Task 2 - How does BBC Sounds meet your needs?

This next task is important, and it's fun. In order to explain how BBC Sounds adopts a pluralistic approach to media production, you are going to find an example of how it meets YOUR needs. You will then refer to this briefly in the exam.

Find a podcast, show, music mix, anything on BBC Sounds that is 'made for you'. Not something you 'sort of' like, something that meets your needs and interests in a specific way. You will need to listen to lots of different things.

Then, make notes on how it appeals to you, and meets your needs.

Using me (Michael) as an example, my perfect show is The New Music Show on BBC Radio 3. It's absolutely crazy! It plays some of the most challenging and experimental music I've heard. It's brilliant, and I can't believe it's played on national radio. Why? Because it meets the need of a very niche audience (experimental music fans). But from a financial perspective, it also encourages me to keep paying the TV licence, as I feel represented.

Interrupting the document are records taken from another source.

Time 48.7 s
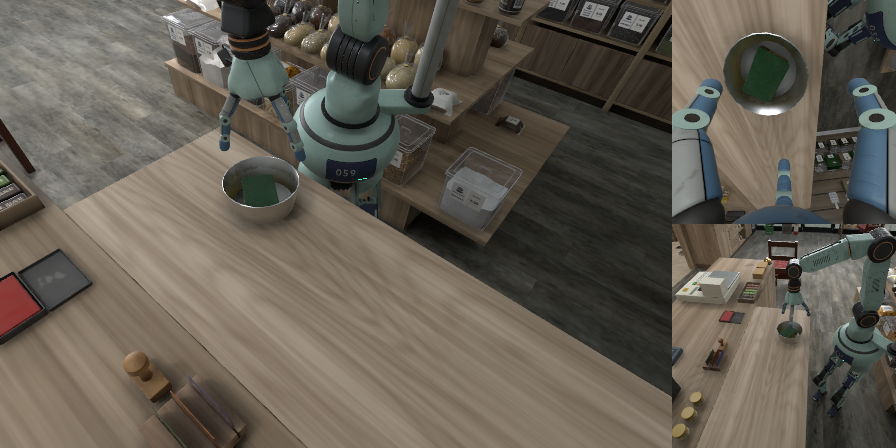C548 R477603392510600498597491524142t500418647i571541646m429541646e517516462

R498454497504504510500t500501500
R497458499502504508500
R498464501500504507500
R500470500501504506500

Task 3 - How does BBC sounds meet someone else's needs?

Final task! Find a podcast you ABSOLUTELY WOULD NEVER LISTEN TO. Listen to it. Sorry. How does this podcast meet the needs of a completely different audience that ISN'T YOU?


IMPORTANT: Next session I will be asking you about your favorite podcast/show on BBC sounds, so make sure, as a bare minimum, you have found something that explicitly appeals to you!



Second year - magazines (adbusters)


For this task, you will be exploring the Adbusters website, and making detailed notes for the following questions. In order to do this efficiently, you should make as many screenshots as possible!

This will involve digging around the website to find explicit examples. There may be 'challenging content', for example strong language.

1 - How does this website establish a target audience? How can this website engage and position an activist audience?

2 - How can audiences use this website to construct their own identity (Gauntlet)?  What examples can you find where audiences can construct a challenging, diverse and DIFFERENT lifestyle?

3 - How does this website provide diverse experiences? What are some things you can see, do, hear on this site which absolutely would not be possible with the physical magazine?

4 - Preferred readings - Find an example of an article that speaks to an anticapitalist, activist audience. How is this reading anchored?

5 - Oppositional readings - With the same example from 4, list some ways that this audience may engage oppositional to this

6 - Controversy, transgression, abjection - find what you consider to be the most controversial aspect of this website. Why would the producers include such a thing??

7- Style and aesthetic - find a particularly 'out there' section of the website, screenshot, and make brief notes on the aesthetic using the textual analysis toolkit

8 - power and profit???? - all media exists to make money. Perhaps Adbusters is no different??? FInd some examples of how this website can achieve additional revenue for the Adbusters Media Foundation1 Hint: what can you buy?